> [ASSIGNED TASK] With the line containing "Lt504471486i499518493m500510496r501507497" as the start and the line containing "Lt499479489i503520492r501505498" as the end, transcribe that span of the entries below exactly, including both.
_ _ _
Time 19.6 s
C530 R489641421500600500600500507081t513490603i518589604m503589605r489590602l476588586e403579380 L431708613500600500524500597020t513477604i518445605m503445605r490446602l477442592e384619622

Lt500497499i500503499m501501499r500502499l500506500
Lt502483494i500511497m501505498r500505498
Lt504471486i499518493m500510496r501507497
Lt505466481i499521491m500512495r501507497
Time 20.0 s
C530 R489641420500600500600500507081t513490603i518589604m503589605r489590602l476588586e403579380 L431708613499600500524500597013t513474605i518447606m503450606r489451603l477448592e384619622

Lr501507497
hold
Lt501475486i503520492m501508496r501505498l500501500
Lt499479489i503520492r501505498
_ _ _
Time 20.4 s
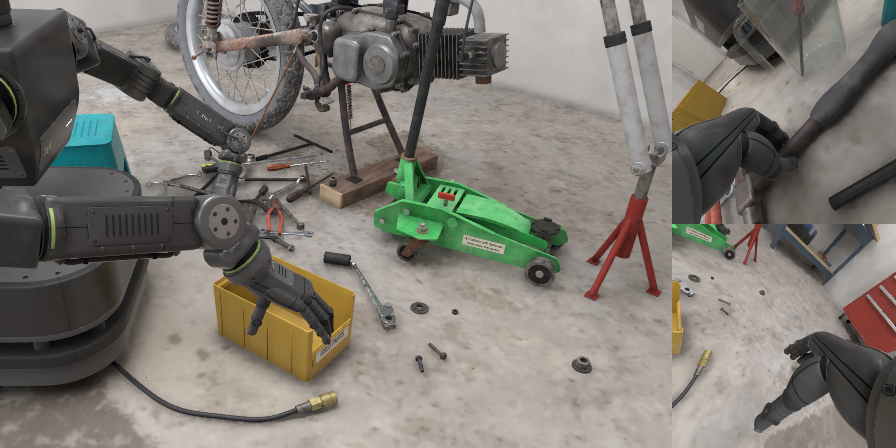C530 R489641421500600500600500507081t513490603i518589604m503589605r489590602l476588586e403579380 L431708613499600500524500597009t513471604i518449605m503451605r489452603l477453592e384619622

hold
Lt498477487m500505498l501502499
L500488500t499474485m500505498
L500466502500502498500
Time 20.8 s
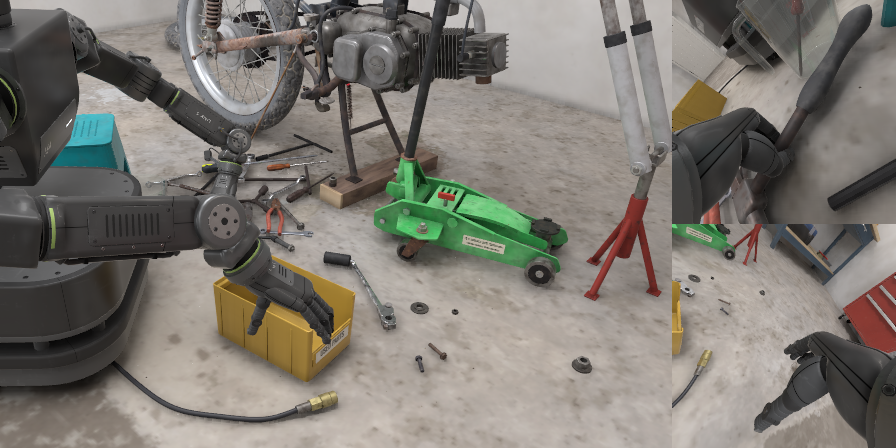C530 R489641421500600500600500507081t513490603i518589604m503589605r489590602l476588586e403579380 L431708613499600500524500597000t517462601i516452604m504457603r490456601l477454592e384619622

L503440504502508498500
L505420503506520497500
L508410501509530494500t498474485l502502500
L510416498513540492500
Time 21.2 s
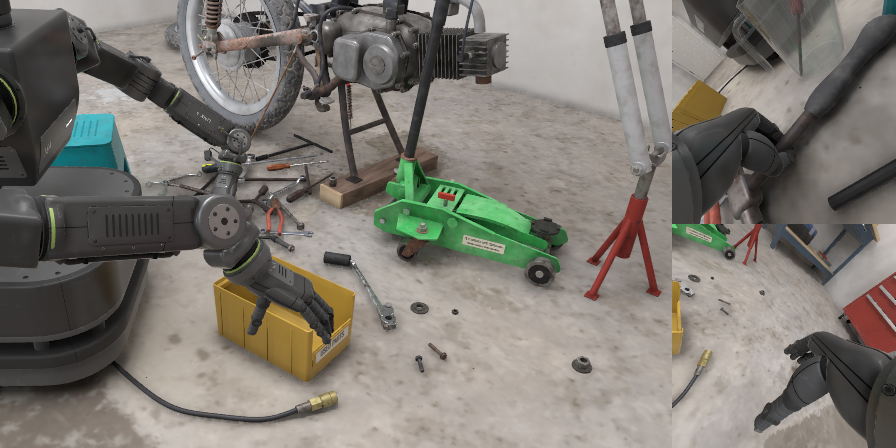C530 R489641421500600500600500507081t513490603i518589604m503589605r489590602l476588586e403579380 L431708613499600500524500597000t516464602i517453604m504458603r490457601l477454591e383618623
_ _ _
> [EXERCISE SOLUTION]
Lt504471486i499518493m500510496r501507497
Lt505466481i499521491m500512495r501507497
Time 20.0 s
C530 R489641420500600500600500507081t513490603i518589604m503589605r489590602l476588586e403579380 L431708613499600500524500597013t513474605i518447606m503450606r489451603l477448592e384619622

Lr501507497
hold
Lt501475486i503520492m501508496r501505498l500501500
Lt499479489i503520492r501505498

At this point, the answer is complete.